Thomas Strobl
Thomas Strobl. (Foto: Sebastian Gollnow/Archiv / DPA)
Deutsche Presse-Agentur

Baden-Württembergs Innenminister Thomas Strobl (CDU) hat Kritik der türkischen Regierung nach der angeblichen Misshandlung eines türkischstämmigen Demonstranten in Stuttgart zurückgewiesen. „Ich stehe hinter unserer Polizei und ihrer Arbeit“, sagte er der „Stuttgarter Zeitung“ und den „Stuttgarter Nachrichten“ (Mittwoch). Das Verfahren in dem vorliegenden Fall laufe, wie sich das in einem Rechtsstaat gehöre, so Strobl. Das beinhalte, dass staatliches Handeln regelmäßig durch unabhängige Instanzen überprüft werde.

Kritik vom Außenminister und von Erdogan

Die türkische staatliche Nachrichtenagentur Anadolu hatte gemeldet, ein Demonstrant sei von der Polizei „misshandelt“ worden, als er gegen eine Demonstration von „Anhängern der separatistischen Terrororganisation“ in Stuttgart protestiert habe. „Ich verurteile hier scharf die deutsche Polizei, die nicht Gewalt an Terroristen, sondern an unserem Bürger angewendet hat, der sich den Terroristen widersetzt hat“, sagte der türkische Ministerpräsident Binali Yildirim am Montag in Ankara. Auch der türkische Staatspräsident Recep Tayyip Erdogan übte Kritik an der Stuttgarter Polizei.

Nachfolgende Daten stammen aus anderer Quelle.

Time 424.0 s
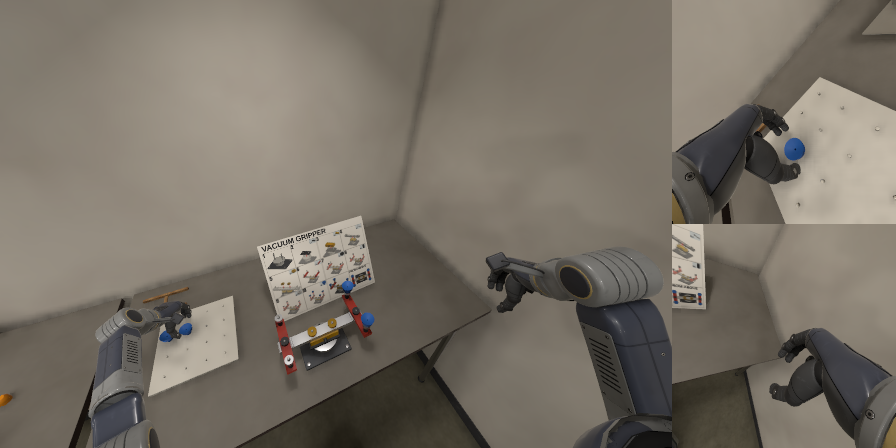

Wegen Widersetzung "zu Boden gelegt"

„Wir leben in einem Rechtsstaat, in dem wir es übrigens keinesfalls akzeptieren, dass Konflikte aus anderen Ländern auf unserem Boden mit Gewalt ausgetragen werden“, sagte Strobl den Zeitungen weiter. Ein Sprecher der Stuttgarter Polizei hatte am Montag erklärt, am Rande einer Demonstration von 30 Kurden sei es am Samstag zu Beleidigungen und Handgreiflichkeiten gekommen. Ein 39 Jahre alter Deutscher türkischer Herkunft sei als Provokateur ausgemacht und von der Polizei zur Feststellung der Personalien festgehalten worden.

Da er sich widersetzt habe, sei er „zu Boden gelegt“ worden. Der Mann sei „mitnichten misshandelt“ worden.